Heh. I'm half convinced that heavy duty bigint packages are so often written in assembler because their authors are driven insane by trying to trick C compilers into generating "the obvious" machine instructions needed. An alternative to HW division is to multiply by a scaled integer reciprocal instead, but it's very delicate to get all cases right. GMP heavyweights Niels Moller and Torbjorn Granlund wrote up the most efficient I've seen of this ilk in their paper "Improved division by invariant integers". It requires a single x single -> double multiply, and another but only the low bits from that one, to get the right quotient and remainder. Ironically, it would run faster if CPython used all 32 bits of its internal digits - some operations in their algorithm are expected to overflow at times (including + and -!), andi it's crucial that they be done modulo the base in use. That happens "by magic" if the base matches the unsigned type's width. They only need a single-width scaled reciprocal, which can be computed with a HW double / single -> single divide if available, or via excruciating division-free scaled integer Newton refinement. Of course the cost of computing the reciprocal once pays off each time the same denominator is used. Curiously, """ It is curious that on these processors, the combination of our reciprocal algorithm (Alg. 2) and division algorithm (Alg. 4) is significantly faster than the built in assembler instruction for 2/1 division. """ HW division may have gotten faster since then, though.

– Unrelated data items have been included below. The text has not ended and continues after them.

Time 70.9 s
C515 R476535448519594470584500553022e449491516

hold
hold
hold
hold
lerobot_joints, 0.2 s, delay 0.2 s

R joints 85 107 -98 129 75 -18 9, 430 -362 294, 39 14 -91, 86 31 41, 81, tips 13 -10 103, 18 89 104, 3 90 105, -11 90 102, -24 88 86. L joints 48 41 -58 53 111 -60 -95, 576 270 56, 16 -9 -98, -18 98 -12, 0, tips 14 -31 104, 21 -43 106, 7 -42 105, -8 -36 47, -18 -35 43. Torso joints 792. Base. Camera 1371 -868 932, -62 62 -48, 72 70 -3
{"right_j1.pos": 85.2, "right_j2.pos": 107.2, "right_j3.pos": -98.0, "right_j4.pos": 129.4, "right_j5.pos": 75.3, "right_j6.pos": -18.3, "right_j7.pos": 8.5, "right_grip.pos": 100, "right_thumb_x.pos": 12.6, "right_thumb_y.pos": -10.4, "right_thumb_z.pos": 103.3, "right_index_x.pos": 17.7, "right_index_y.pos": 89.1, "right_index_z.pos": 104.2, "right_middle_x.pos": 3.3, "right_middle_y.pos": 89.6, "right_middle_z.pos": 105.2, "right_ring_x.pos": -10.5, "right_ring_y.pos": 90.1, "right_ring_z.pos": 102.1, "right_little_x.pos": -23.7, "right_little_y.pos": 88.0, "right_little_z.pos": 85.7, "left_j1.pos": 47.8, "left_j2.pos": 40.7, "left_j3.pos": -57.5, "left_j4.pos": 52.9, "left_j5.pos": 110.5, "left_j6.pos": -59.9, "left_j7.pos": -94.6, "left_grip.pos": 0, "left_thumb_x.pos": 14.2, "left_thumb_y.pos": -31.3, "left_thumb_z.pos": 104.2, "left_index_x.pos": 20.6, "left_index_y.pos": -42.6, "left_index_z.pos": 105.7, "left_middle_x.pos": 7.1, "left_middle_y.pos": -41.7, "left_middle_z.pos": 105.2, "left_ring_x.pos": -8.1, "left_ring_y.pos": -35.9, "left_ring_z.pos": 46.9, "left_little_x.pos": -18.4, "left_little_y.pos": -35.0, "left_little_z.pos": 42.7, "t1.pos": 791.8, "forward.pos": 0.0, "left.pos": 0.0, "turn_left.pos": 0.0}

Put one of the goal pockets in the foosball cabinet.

On that note: Python divisions are somewhat crippled even on x64. Assuming 30-bit digits, the basic building block that's needed for multi-precision division is a 64-bit-by-32-bit unsigned integer division, emitting a 32-bit quotient (and ideally also a 32-bit remainder).
Which is an instance of what they mean by "2/1 division" above.
... IOW, forcing use of DIVL instead of DIVQ, in combination with getting the remainder directly from the DIV instruction instead of computing it separately, gives a 41% speedup in this particular worst case. I'd expect the effect to be even more marked on x86, but haven't yet done those timings.
... I don't know whether we really want to open the door to using inline assembly for performance reasons in longobject.c, but it's interesting to see the effect.
Indeed it is! But changing the problem to use multiplication instead may be both faster and more portable, albeit at the cost of subtler code.